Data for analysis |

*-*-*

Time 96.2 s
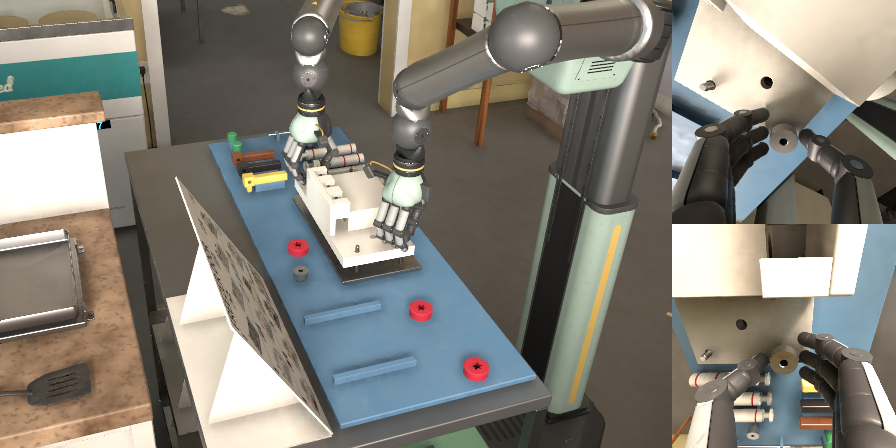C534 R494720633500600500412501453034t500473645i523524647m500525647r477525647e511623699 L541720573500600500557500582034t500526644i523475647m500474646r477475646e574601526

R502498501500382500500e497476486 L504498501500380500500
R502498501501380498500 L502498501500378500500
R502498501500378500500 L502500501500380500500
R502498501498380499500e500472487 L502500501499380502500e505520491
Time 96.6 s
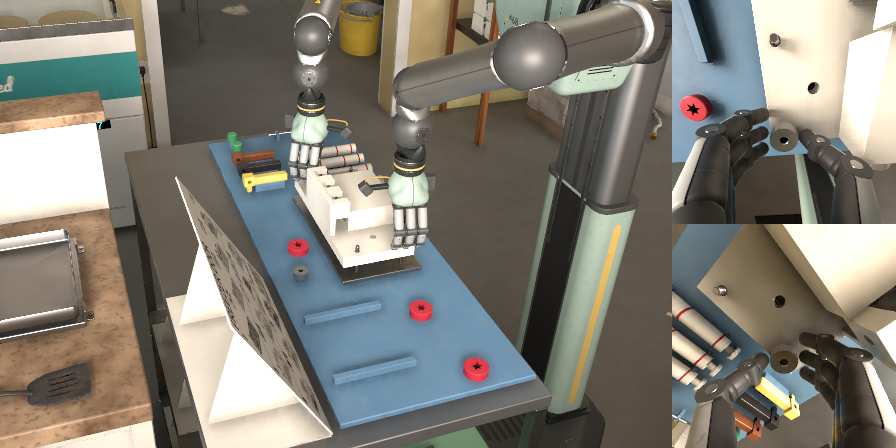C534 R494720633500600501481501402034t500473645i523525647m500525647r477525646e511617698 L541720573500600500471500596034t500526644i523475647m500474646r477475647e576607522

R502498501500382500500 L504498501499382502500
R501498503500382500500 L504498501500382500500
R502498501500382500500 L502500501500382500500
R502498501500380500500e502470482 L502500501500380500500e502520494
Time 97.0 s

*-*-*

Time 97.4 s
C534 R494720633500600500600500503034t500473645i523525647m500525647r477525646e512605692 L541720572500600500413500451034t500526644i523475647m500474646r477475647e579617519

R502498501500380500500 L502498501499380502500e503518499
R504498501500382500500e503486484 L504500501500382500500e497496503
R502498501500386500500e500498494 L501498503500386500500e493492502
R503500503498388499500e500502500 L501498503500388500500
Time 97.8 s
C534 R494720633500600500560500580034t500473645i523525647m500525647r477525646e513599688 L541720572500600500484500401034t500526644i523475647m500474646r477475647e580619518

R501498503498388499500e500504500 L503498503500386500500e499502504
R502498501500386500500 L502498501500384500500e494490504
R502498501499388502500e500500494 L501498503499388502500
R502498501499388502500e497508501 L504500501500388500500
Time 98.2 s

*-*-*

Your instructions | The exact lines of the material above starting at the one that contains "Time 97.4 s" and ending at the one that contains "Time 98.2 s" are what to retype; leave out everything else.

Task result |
Time 97.4 s
C534 R494720633500600500600500503034t500473645i523525647m500525647r477525646e512605692 L541720572500600500413500451034t500526644i523475647m500474646r477475647e579617519

R502498501500380500500 L502498501499380502500e503518499
R504498501500382500500e503486484 L504500501500382500500e497496503
R502498501500386500500e500498494 L501498503500386500500e493492502
R503500503498388499500e500502500 L501498503500388500500
Time 97.8 s
C534 R494720633500600500560500580034t500473645i523525647m500525647r477525646e513599688 L541720572500600500484500401034t500526644i523475647m500474646r477475647e580619518

R501498503498388499500e500504500 L503498503500386500500e499502504
R502498501500386500500 L502498501500384500500e494490504
R502498501499388502500e500500494 L501498503499388502500
R502498501499388502500e497508501 L504500501500388500500
Time 98.2 s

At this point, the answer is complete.